Today, Joe Calandrino, Ed Felten and I are releasing a new result
regarding the anonymity of fill-in-the-bubble forms. These forms,
popular for their use with standardized tests, require respondents to
select answer choices by filling in a corresponding bubble.
Contradicting a widespread implicit assumption, we show that
individuals create distinctive marks on these forms, allowing use of
the marks as a biometric. Using a sample of 92 surveys, we show that
an individual's markings enable unique re-identification within the
sample set more than half of the time. The potential impact of this
work is as diverse as use of the forms themselves, ranging from
cheating detection on standardized tests to identifying the
individuals behind “anonymous” surveys or election ballots.

If you've taken a standardized test or voted in a recent election,
you’ve likely used a bubble form. Filling in a bubble doesn't provide
much room for inadvertent variation. As a result, the marks on these
forms superficially appear to be largely identical, and minor
differences may look random and not replicable. Nevertheless, our work
suggests that individuals may complete bubbles in a sufficiently
distinctive and consistent manner to allow re-identification. Consider
the following bubbles from two different individuals:

(images in original)

These individuals have visibly different stroke directions, suggesting
a means of distinguishing between both individuals. While variation
between bubbles may be limited, stroke direction and other subtle
features permit differentiation between respondents. If we can learn
an individual's characteristic features, we may use those features to
identify that individual's forms in the future.
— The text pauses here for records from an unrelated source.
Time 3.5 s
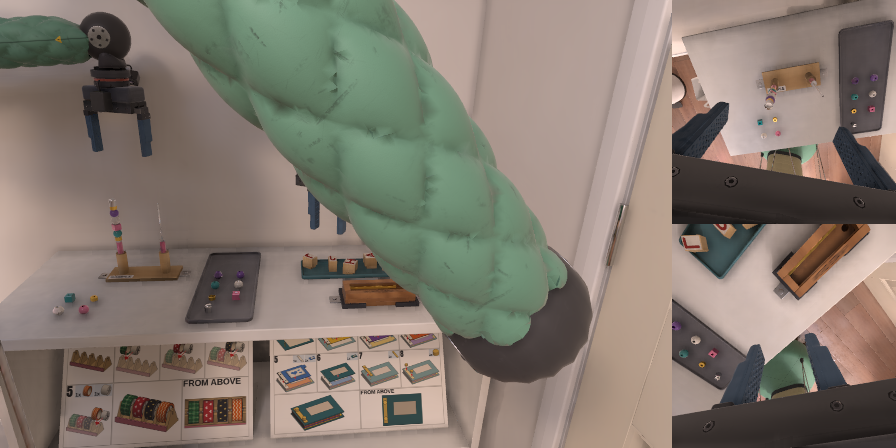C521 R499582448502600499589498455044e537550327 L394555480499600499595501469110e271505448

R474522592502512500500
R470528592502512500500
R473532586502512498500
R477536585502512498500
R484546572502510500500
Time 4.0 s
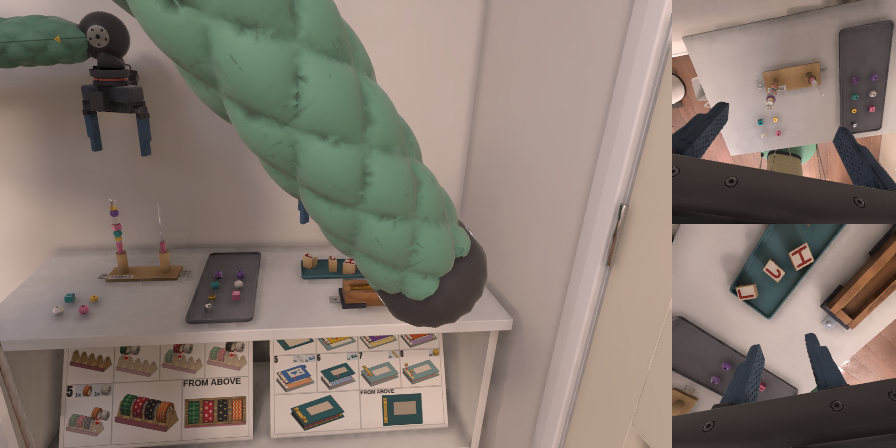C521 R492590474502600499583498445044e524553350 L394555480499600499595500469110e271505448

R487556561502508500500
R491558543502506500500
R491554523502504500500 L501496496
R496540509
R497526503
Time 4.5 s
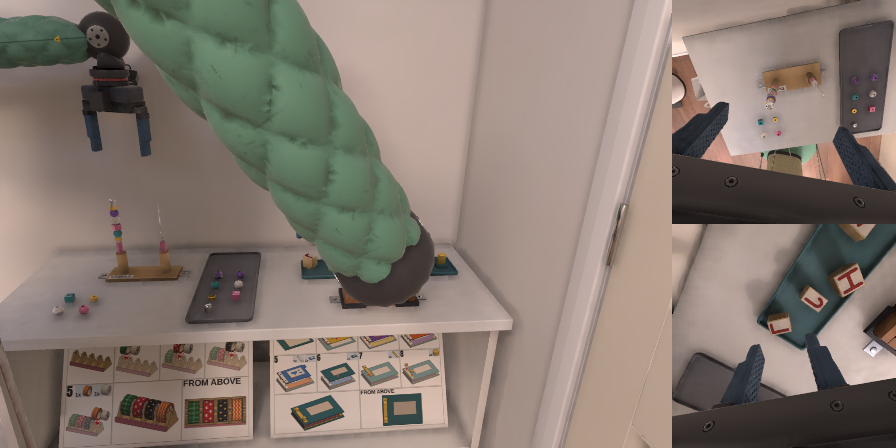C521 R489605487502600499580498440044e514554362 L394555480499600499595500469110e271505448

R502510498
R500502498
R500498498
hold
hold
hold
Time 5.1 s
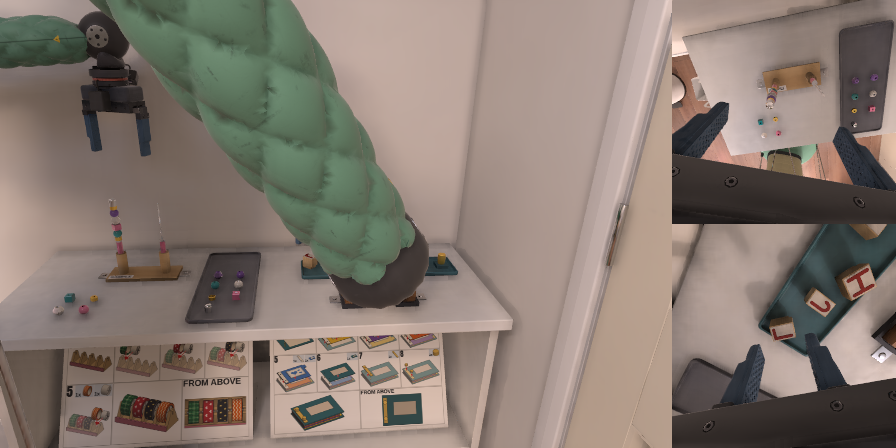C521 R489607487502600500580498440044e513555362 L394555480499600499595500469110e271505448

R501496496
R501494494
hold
To test the limits of our analysis approach, we obtained a set of 92
surveys and extracted 20 bubbles from each of those surveys. We set
aside 8 bubbles per survey to test our identification accuracy and
trained our model on the remaining 12 bubbles per survey. Using image
processing techniques, we identified the unique characteristics of
each training bubble and trained a classifier to distinguish between
the surveys’ respondents. We applied this classifier to the remaining
test bubbles from a respondent. The classifier orders the candidate
respondents based on the perceived likelihood that they created the
test markings. We repeated this test for each of the 92 respondents,
recording where the correct respondent fell in the classifier’s
ordered list of candidate respondents.

If bubble marking patterns were completely random, a classifier could
do no better than randomly guessing a test set’s creator, with an
expected accuracy of 1/92 ≈ 1%. Our classifier achieves over 51%
accuracy. The classifier is rarely far off: the correct answer falls
in the classifier’s top three guesses 75% of the time (vs. 3% for
random guessing) and its top ten guesses more than 92% of the time
(vs. 11% for random guessing). We conducted a number of additional
experiments exploring the information available from marked bubbles
and potential uses of that information. See our paper for details.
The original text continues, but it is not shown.